His Son can tell Him this, and He has but the choice whether to take his word for it or be mistaken.
  • tell [tél] : 「〜に話す、言う、告げる、教える、伝える」
  • choice [tʃɔ́is] : 「選ぶこと、選択」
  • whether [hwéðər] : 「〜かどうか、〜であろうとなかろうと」
  • take one's word for it : 「〜の言ったことをその通りに受け止める」
  • mistaken [mistéikən] : 「誤った、間違った、誤解した」
❖ "His Son can ~ "「神の子は、このことを神に伝える」。

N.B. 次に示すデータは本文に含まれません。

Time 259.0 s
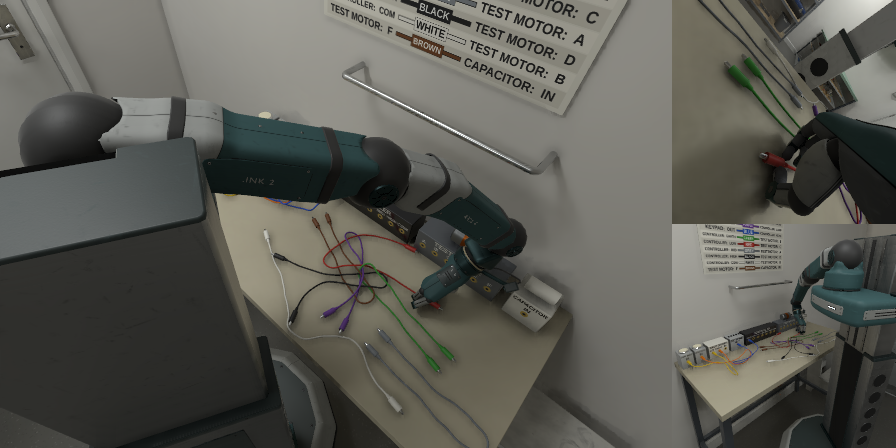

つまり、エゴ(神の子)は、神はこうあるべきだと神に押し付けるのだ。エゴが、神の像を勝手に作ろうとしているのである。"and He has but ~ "「そして、神は、言われたことに従うか、誤解されたままにするか、その選択をするだけになってしまうのだ」。まるで神は、エゴの発言の前で無力であるかのような記述に見えるだろうが、そうではない。神は、エゴの発言を完全に無視しているのだ。無視するという言うより、エゴの言葉自体が神の耳に届かない、と言った方がいい。そこで、エゴは、勝手に神の反応を思い描くのである。エゴは、神がエゴの発言を受け入れるか、発言を受け入れずに誤解されたままを選ぶか、そのどちらかしかないと思い込んでしまうのだ。



This leads directly to the third preposterous belief that seems to make chaos eternal.

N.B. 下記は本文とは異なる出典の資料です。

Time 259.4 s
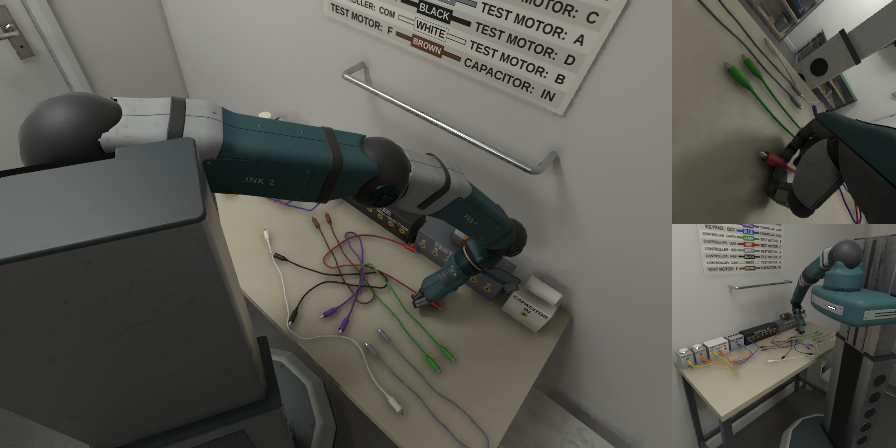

  • lead [líːd] : 「導く、案内する、通じている」
  • directly [dəréktli] : 「直接に、真っすぐに、そのまま」
  • third [θə́ːrd] : 「三番目の、第三の」
  • preposterous [pripάstərəs] : 「本末転倒の、不合理な、非常識な、ばかげた」
  • belief [bilíːf] : 「信じること、信念、信仰、信条、信用、信頼」
  • eternal [itə́ːrnl] : 「永遠の、不変の、永久の、不滅の」
❖ "This leads directly to ~ "「こうしたことが、第三の本末転倒の信念に直接つながる」。"that seems to ~ "「その本末転倒の信念は、渾沌をいつまでも長引かせることになるのだ」。



For if God cannot be mistaken, He must accept His Son's belief in what he is, and hate him for it.

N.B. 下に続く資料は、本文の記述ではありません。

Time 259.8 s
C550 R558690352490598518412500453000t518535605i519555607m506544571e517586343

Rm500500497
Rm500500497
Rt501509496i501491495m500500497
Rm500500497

  • accept [əksépt] : 「承認する、認める、容認する、受け入れる」
  • hate [héit] : 「〜を憎む、〜をひどく嫌う」
❖ "For if God cannot be ~ "「なぜなら、もし神が、誤解され得ないものならば、」"He must accept ~ "「神は、神の姿に対して神の子が信じていることを受け入れなければならず、そのために、神の子を憎むことになるのだ」。非常に難解である。神の子(エゴ)は、神はこうあらねばならないと、神のあるべき姿を突きつける。それに対して、神は、エゴの発言など耳に入らないから、エゴから見れば、エゴの発言を神は無視するのである。その結果、あたかも、神はその発言を受け入れたか、受け入れることなく無視して誤解されたままにするかの、いずれかだとエゴは解釈するのだ。そこで、本文は、もし誤解を神が選択しなかったなら(if God cannot be mistaken)、それは、神が神の子の発言を受け入れたことになり、つまり、神の子の神に対する信念を受け入れたことになり(He must accept His Son's belief)、神が神の本当の姿を歪めてしまうことになるのだ。たとえば、神が、神の子の犯した罪に対して罰をもって臨まなくてはならないと規定されたことを受け入れたなら、罰するために、神は神の子を、罪ゆえに、憎まなくてはならなくなる(hate him for it)。神に反逆する者達は、神の名を持って、征伐すべきものだとする規定を受け入れたなら、神は、神の反逆者達を憎んで(hate him for it)虐殺しなくてはならなくなる。こうなると、神はエゴが作り上げた虚像でしかない。神は怒れる神、復讐する神、裁く神、嫉妬する神、虐殺する神、罰する神、等々、奇っ怪千万な神の虚像が出来上がるのである。その神は、少なくとも、神の子を愛する神とは言えなくなってしまうのだ。もちろん、神はそれを受け入れたのではない。受け入れたに違いないと、エゴが勝手に思い込んだだけである。こうして、エゴは神に勝利したと、エゴは傲慢にも思い込むに違いないのだ。神への愛を凌駕する、神への恐怖が、神の子の心の中に植え付けられるのである。